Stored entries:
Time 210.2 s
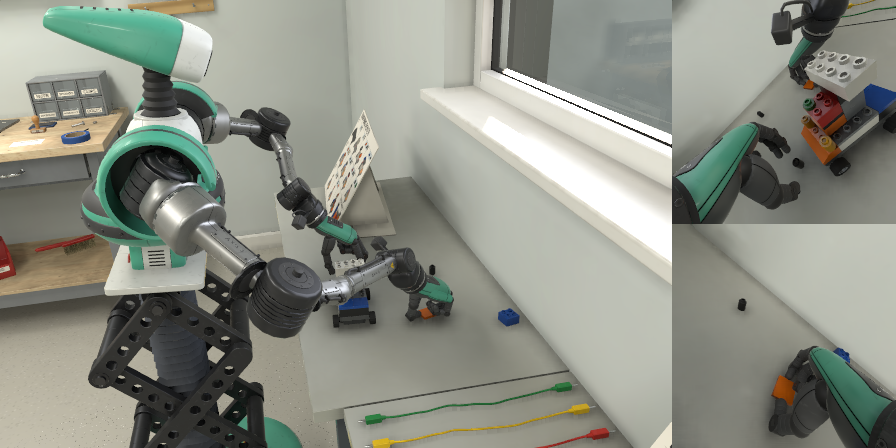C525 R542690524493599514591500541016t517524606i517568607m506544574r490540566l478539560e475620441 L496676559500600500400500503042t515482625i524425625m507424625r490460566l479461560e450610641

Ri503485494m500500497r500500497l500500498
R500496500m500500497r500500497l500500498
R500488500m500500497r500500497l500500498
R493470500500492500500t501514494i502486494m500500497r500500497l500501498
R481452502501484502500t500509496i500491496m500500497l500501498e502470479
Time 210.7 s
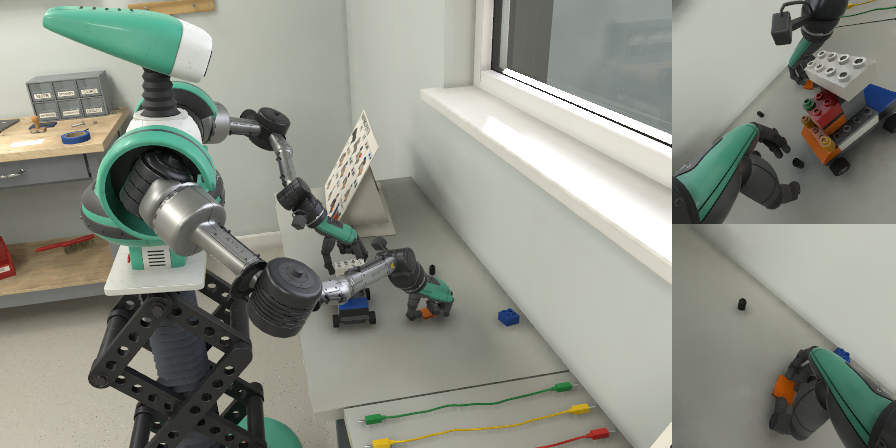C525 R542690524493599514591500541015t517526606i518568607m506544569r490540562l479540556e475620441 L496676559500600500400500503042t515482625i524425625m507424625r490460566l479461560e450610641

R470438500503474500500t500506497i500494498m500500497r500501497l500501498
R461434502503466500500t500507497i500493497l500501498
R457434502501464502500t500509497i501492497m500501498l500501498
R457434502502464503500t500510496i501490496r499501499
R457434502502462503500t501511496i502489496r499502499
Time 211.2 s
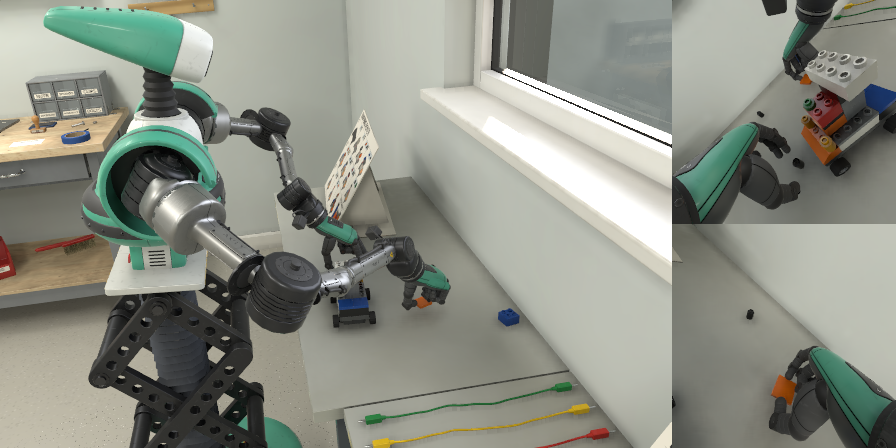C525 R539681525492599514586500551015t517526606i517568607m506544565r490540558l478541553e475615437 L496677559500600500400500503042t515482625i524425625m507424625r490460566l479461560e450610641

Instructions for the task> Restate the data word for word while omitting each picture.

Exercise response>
Time 210.2 s
C525 R542690524493599514591500541016t517524606i517568607m506544574r490540566l478539560e475620441 L496676559500600500400500503042t515482625i524425625m507424625r490460566l479461560e450610641

Ri503485494m500500497r500500497l500500498
R500496500m500500497r500500497l500500498
R500488500m500500497r500500497l500500498
R493470500500492500500t501514494i502486494m500500497r500500497l500501498
R481452502501484502500t500509496i500491496m500500497l500501498e502470479
Time 210.7 s
C525 R542690524493599514591500541015t517526606i518568607m506544569r490540562l479540556e475620441 L496676559500600500400500503042t515482625i524425625m507424625r490460566l479461560e450610641

R470438500503474500500t500506497i500494498m500500497r500501497l500501498
R461434502503466500500t500507497i500493497l500501498
R457434502501464502500t500509497i501492497m500501498l500501498
R457434502502464503500t500510496i501490496r499501499
R457434502502462503500t501511496i502489496r499502499
Time 211.2 s
C525 R539681525492599514586500551015t517526606i517568607m506544565r490540558l478541553e475615437 L496677559500600500400500503042t515482625i524425625m507424625r490460566l479461560e450610641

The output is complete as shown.